The above video is significant for at least three reasons:
1. Pioneering
It is my first attempt at publishing something to YouTube. I don’t have the means to edit the beginning and ending of the video so that it doesn’t show the backs of people in the way, and it isn’t smooth and professional. If it were ideal, it would have been taken from a boat on the water or a crane over the water pointed back at land; perhaps even scanning the surroundings to zoom in on the party on the land. Hey, this is home movie making at its simplest! Last Sunday I went to EagleBrook Church with my nephew and they had a very professional movie clip about their baptisms taken from all sorts of angles, including underwater, which was impressive, I admit. But, this is a start for me.
2. Personal
It is a personal event which I witnessed and recorded. I felt the cold of the late April air. I heard the jets taking off from Schipol airport nearby. What’s more, I knew the subjects involved in this event. That’s my firstborn son, Eric, officiating the baptism along with his wife, Marci. That’s my grandson, Elliot, being baptized! I was proud to be there for this special, personal event. ”No, no, You can’t take that away from me…” (a phrase from an old Kodak commercial for you “youngens”)
3. Public
The tiny crowd of spectators included church members from the city of Amsterdam who had biked out to this waterway. (Holland has plenty of water–such as the many Amsterdam canals–but few that are shallow enough for a baptism where spectators can observe.) Some, like ourselves, were fortunate enough to have a car to ferry us to the site. But the crowd also included two of Elliot’s classmates whose families accompanied them to witness this event on a Sunday morning. It took a special effort for them to be there, but they were–because Elliot had invited them, and perhaps because they were curious about the meaning of this spectacle.

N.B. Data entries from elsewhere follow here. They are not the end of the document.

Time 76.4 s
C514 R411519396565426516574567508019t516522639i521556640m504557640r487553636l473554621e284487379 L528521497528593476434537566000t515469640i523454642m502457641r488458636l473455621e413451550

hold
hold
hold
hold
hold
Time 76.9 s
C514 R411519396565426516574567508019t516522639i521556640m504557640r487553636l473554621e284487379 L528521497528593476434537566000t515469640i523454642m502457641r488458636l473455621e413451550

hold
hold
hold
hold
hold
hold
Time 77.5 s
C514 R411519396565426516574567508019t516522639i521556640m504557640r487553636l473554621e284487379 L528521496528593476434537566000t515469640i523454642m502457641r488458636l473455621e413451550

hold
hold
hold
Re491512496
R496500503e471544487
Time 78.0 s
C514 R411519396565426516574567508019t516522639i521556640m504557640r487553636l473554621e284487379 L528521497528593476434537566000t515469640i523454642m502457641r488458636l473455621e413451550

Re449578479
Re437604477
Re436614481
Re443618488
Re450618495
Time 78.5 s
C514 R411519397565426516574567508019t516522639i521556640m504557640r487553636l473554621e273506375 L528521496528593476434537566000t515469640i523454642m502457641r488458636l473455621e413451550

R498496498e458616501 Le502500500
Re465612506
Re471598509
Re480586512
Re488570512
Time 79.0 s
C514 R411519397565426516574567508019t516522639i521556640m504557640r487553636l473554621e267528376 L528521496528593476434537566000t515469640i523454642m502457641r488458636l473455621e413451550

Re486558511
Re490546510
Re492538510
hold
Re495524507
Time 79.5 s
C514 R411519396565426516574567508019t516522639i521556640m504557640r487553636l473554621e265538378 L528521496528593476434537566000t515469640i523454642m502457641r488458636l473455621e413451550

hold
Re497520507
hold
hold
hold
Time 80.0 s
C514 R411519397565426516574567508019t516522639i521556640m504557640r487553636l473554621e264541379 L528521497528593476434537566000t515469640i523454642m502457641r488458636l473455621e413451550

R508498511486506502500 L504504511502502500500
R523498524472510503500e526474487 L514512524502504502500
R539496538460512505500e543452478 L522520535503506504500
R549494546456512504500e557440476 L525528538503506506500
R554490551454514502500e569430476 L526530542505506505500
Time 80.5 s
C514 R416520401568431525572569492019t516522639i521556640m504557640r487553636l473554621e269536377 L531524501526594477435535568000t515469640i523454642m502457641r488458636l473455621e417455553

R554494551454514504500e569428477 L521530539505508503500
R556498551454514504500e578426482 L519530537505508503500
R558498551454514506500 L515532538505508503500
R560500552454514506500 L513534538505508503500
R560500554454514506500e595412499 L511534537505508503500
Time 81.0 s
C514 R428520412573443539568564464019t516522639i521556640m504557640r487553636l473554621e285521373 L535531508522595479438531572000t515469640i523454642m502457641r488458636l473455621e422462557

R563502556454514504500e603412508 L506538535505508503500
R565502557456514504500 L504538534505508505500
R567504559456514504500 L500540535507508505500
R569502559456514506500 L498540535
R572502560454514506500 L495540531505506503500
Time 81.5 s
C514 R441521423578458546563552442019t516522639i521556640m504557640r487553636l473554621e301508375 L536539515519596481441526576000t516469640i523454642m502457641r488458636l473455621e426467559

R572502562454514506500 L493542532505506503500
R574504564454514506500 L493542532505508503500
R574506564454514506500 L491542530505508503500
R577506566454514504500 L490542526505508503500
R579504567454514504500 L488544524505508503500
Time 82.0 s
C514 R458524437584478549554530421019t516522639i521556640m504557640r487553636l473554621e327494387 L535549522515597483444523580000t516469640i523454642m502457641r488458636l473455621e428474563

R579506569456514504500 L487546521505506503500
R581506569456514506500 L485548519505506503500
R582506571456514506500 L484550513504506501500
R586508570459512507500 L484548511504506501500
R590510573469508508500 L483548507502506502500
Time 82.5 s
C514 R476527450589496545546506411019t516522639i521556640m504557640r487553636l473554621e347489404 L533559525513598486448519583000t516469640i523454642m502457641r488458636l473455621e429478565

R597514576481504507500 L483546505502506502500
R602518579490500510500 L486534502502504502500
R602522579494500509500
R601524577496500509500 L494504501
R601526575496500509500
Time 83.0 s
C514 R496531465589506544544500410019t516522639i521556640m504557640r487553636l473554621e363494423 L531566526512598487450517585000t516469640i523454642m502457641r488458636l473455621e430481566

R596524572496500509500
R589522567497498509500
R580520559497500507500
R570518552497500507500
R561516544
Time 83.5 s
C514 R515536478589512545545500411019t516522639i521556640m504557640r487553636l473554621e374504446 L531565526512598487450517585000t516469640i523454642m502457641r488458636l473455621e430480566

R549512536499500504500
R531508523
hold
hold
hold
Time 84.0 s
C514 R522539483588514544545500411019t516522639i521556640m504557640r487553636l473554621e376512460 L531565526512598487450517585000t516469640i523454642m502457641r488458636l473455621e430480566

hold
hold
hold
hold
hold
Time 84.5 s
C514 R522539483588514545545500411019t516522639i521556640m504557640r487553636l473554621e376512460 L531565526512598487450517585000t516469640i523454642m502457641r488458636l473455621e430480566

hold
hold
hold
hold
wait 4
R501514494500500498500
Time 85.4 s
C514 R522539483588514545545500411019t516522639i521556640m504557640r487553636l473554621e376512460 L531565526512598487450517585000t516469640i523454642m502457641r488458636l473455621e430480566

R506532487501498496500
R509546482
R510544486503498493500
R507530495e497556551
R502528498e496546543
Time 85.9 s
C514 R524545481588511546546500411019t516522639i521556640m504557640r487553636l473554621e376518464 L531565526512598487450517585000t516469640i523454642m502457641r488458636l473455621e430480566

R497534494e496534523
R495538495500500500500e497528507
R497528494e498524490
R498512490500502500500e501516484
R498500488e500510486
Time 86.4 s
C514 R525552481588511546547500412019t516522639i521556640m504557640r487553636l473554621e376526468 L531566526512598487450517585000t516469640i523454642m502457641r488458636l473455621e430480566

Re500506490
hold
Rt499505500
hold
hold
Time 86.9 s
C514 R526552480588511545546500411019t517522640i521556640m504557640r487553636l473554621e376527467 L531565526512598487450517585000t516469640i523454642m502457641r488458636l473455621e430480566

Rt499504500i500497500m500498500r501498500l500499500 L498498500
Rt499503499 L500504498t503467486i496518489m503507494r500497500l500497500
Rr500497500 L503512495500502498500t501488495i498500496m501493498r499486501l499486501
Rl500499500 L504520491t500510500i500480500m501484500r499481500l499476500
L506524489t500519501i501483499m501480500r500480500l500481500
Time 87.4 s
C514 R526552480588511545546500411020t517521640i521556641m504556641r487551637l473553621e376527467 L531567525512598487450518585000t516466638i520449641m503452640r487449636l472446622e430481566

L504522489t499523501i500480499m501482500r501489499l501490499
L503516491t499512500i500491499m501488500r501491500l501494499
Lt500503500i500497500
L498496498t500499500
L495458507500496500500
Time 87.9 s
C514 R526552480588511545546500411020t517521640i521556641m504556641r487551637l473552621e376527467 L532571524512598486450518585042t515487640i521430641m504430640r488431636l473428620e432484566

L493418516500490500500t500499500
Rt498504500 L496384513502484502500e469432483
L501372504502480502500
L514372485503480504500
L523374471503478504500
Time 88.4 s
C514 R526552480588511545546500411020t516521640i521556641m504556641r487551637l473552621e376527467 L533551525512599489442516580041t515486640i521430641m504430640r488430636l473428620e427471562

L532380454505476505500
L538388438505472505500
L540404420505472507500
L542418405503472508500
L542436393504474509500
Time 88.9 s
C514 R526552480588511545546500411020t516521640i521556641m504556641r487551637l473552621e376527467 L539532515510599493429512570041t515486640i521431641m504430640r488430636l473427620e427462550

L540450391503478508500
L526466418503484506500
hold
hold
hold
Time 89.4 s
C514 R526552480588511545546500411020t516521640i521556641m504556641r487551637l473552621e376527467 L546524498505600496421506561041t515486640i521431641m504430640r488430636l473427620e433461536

This public baptism was significant for the Amsterdam Church, for it not only included a ten year old boy, but two young adult women, as well. But, even more so, this public baptism is significant for the Church at large. Just as the birth of a baby is celebrated for its promise of new life, so a baptism is celebrated for its witness of one’s new life as symbolized by the act of being “buried” in Christ and raised to newness of life in Him. Baptisms are good news that the church is growing, not just from transfer growth (people leaving one church to go to another) but from the addition of another soul into the universal Church.
As long as there are baptisms of new believers–whether in the clean confines of a church baptistry or a beautiful sandy beach or the treacherous rocky waterway under a bridge–there is hope for the Church.